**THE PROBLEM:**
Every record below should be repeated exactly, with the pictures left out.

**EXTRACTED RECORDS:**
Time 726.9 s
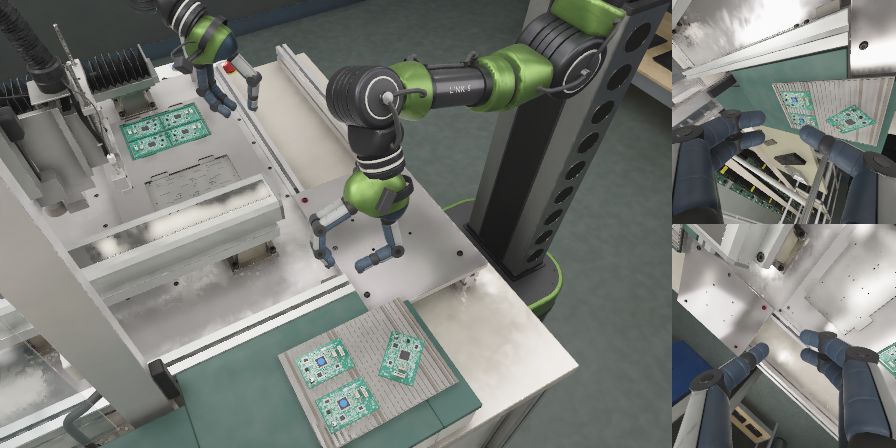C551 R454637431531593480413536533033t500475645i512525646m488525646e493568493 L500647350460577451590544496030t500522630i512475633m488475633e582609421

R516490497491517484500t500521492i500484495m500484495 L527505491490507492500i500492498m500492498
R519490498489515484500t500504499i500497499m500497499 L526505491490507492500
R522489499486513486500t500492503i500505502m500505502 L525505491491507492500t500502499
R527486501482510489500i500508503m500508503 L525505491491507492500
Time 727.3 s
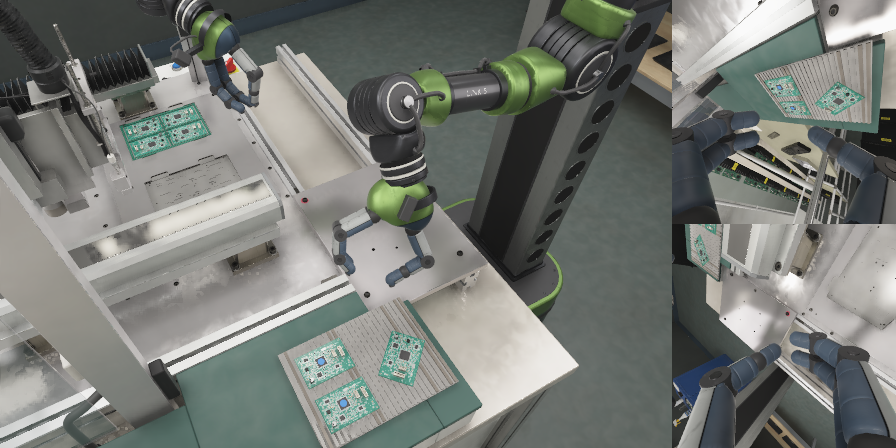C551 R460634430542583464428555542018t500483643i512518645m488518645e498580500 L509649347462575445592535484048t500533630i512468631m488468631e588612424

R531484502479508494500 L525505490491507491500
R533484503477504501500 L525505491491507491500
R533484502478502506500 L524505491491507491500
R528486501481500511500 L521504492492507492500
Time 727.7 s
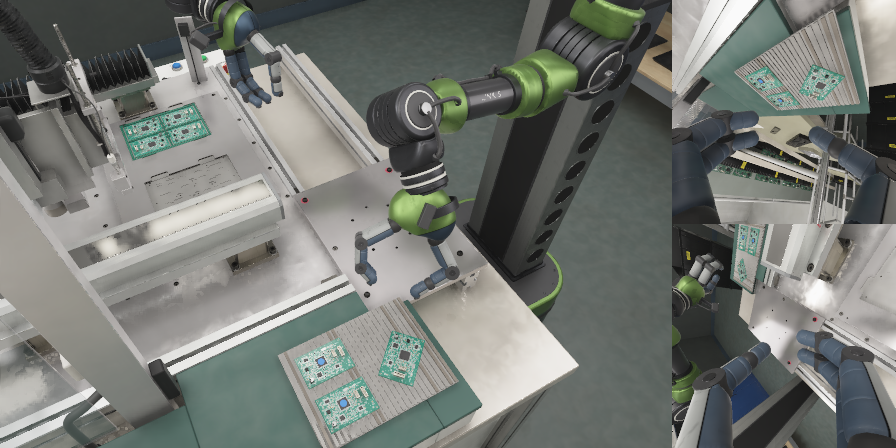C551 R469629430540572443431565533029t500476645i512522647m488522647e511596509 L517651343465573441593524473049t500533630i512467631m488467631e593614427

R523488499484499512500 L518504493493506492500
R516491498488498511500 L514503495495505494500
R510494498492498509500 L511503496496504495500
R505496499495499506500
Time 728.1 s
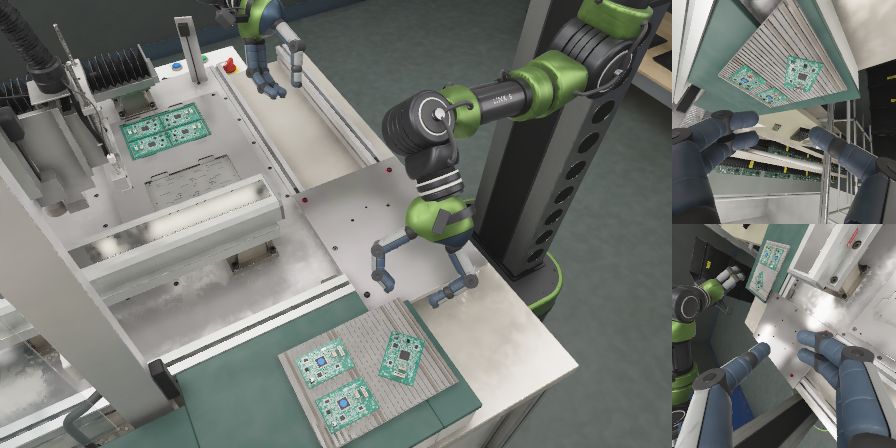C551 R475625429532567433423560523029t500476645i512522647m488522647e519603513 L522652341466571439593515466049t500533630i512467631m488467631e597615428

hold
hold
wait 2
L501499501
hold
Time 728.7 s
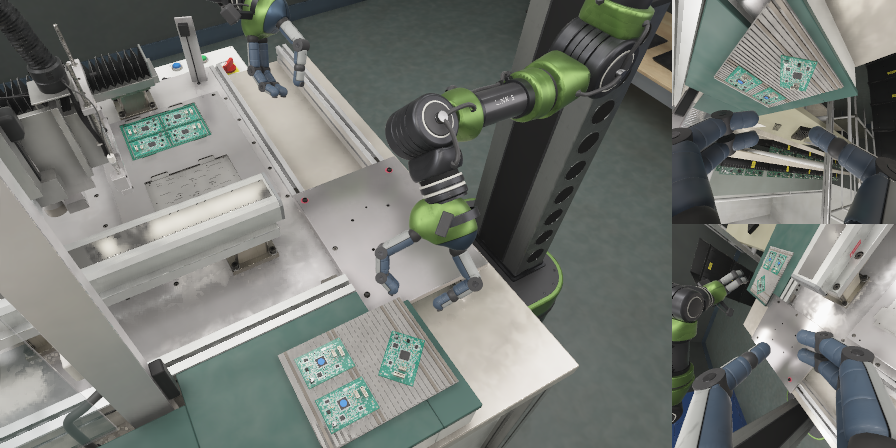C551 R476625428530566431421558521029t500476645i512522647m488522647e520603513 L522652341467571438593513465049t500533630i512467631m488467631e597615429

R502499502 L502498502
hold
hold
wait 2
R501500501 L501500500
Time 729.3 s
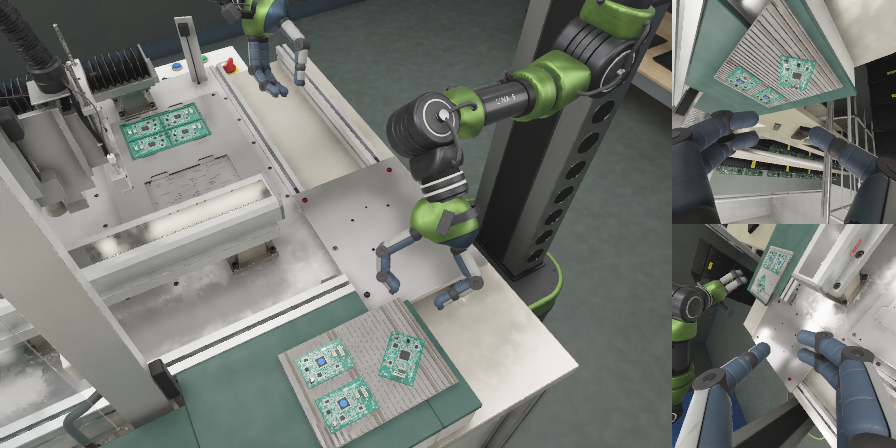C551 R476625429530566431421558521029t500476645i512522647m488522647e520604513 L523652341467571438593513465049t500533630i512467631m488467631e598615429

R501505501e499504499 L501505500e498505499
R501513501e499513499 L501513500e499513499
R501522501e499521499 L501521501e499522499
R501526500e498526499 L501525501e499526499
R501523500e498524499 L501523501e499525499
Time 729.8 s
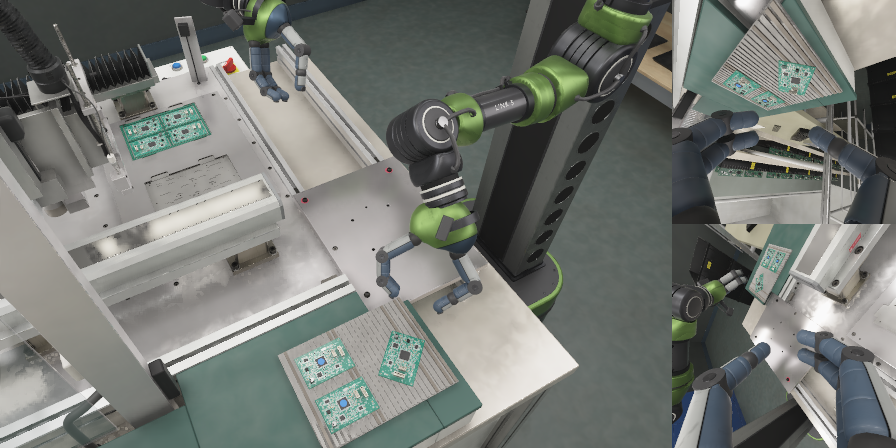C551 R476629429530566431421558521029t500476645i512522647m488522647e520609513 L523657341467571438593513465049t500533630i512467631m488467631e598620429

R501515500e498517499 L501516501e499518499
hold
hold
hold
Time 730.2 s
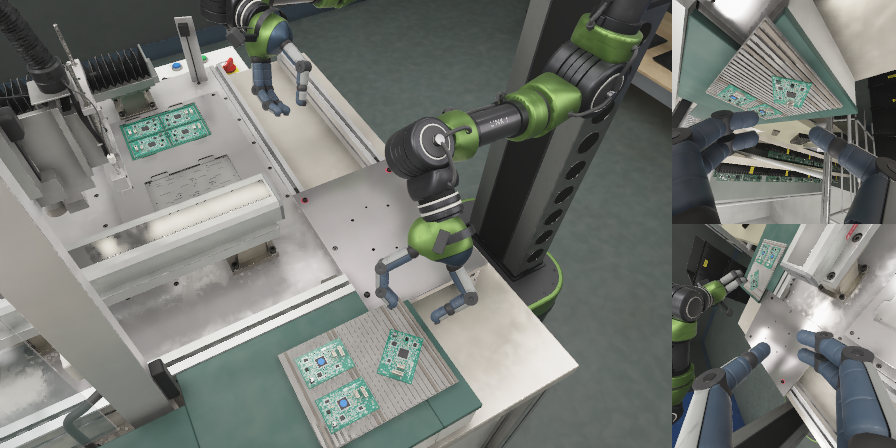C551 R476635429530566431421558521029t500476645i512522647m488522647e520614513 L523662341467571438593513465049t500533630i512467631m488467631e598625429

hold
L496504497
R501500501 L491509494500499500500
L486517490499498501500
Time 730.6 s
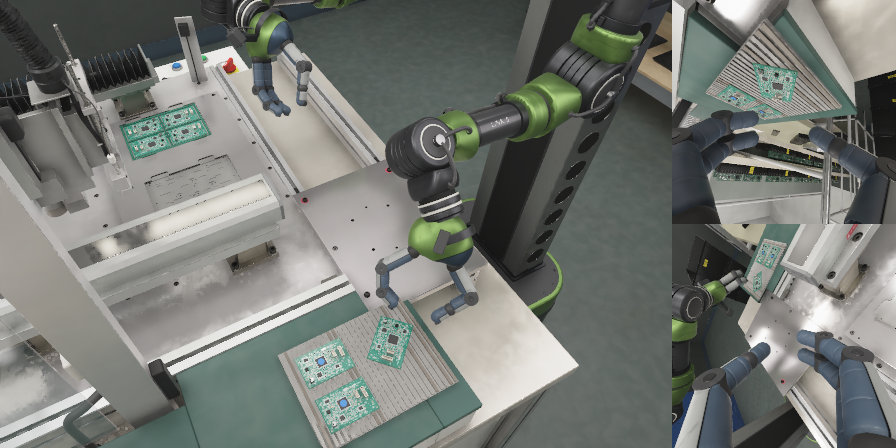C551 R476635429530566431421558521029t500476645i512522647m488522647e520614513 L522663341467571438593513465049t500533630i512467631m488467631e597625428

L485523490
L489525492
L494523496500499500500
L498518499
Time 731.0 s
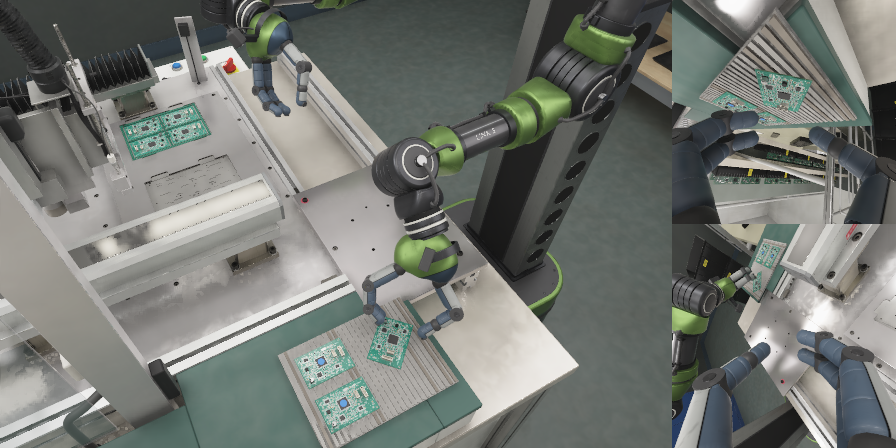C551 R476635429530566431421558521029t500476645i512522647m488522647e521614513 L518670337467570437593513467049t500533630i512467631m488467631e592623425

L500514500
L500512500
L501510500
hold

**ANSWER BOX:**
Time 726.9 s
C551 R454637431531593480413536533033t500475645i512525646m488525646e493568493 L500647350460577451590544496030t500522630i512475633m488475633e582609421

R516490497491517484500t500521492i500484495m500484495 L527505491490507492500i500492498m500492498
R519490498489515484500t500504499i500497499m500497499 L526505491490507492500
R522489499486513486500t500492503i500505502m500505502 L525505491491507492500t500502499
R527486501482510489500i500508503m500508503 L525505491491507492500
Time 727.3 s
C551 R460634430542583464428555542018t500483643i512518645m488518645e498580500 L509649347462575445592535484048t500533630i512468631m488468631e588612424

R531484502479508494500 L525505490491507491500
R533484503477504501500 L525505491491507491500
R533484502478502506500 L524505491491507491500
R528486501481500511500 L521504492492507492500
Time 727.7 s
C551 R469629430540572443431565533029t500476645i512522647m488522647e511596509 L517651343465573441593524473049t500533630i512467631m488467631e593614427

R523488499484499512500 L518504493493506492500
R516491498488498511500 L514503495495505494500
R510494498492498509500 L511503496496504495500
R505496499495499506500
Time 728.1 s
C551 R475625429532567433423560523029t500476645i512522647m488522647e519603513 L522652341466571439593515466049t500533630i512467631m488467631e597615428

hold
hold
wait 2
L501499501
hold
Time 728.7 s
C551 R476625428530566431421558521029t500476645i512522647m488522647e520603513 L522652341467571438593513465049t500533630i512467631m488467631e597615429

R502499502 L502498502
hold
hold
wait 2
R501500501 L501500500
Time 729.3 s
C551 R476625429530566431421558521029t500476645i512522647m488522647e520604513 L523652341467571438593513465049t500533630i512467631m488467631e598615429

R501505501e499504499 L501505500e498505499
R501513501e499513499 L501513500e499513499
R501522501e499521499 L501521501e499522499
R501526500e498526499 L501525501e499526499
R501523500e498524499 L501523501e499525499
Time 729.8 s
C551 R476629429530566431421558521029t500476645i512522647m488522647e520609513 L523657341467571438593513465049t500533630i512467631m488467631e598620429

R501515500e498517499 L501516501e499518499
hold
hold
hold
Time 730.2 s
C551 R476635429530566431421558521029t500476645i512522647m488522647e520614513 L523662341467571438593513465049t500533630i512467631m488467631e598625429

hold
L496504497
R501500501 L491509494500499500500
L486517490499498501500
Time 730.6 s
C551 R476635429530566431421558521029t500476645i512522647m488522647e520614513 L522663341467571438593513465049t500533630i512467631m488467631e597625428

L485523490
L489525492
L494523496500499500500
L498518499
Time 731.0 s
C551 R476635429530566431421558521029t500476645i512522647m488522647e521614513 L518670337467570437593513467049t500533630i512467631m488467631e592623425

L500514500
L500512500
L501510500
hold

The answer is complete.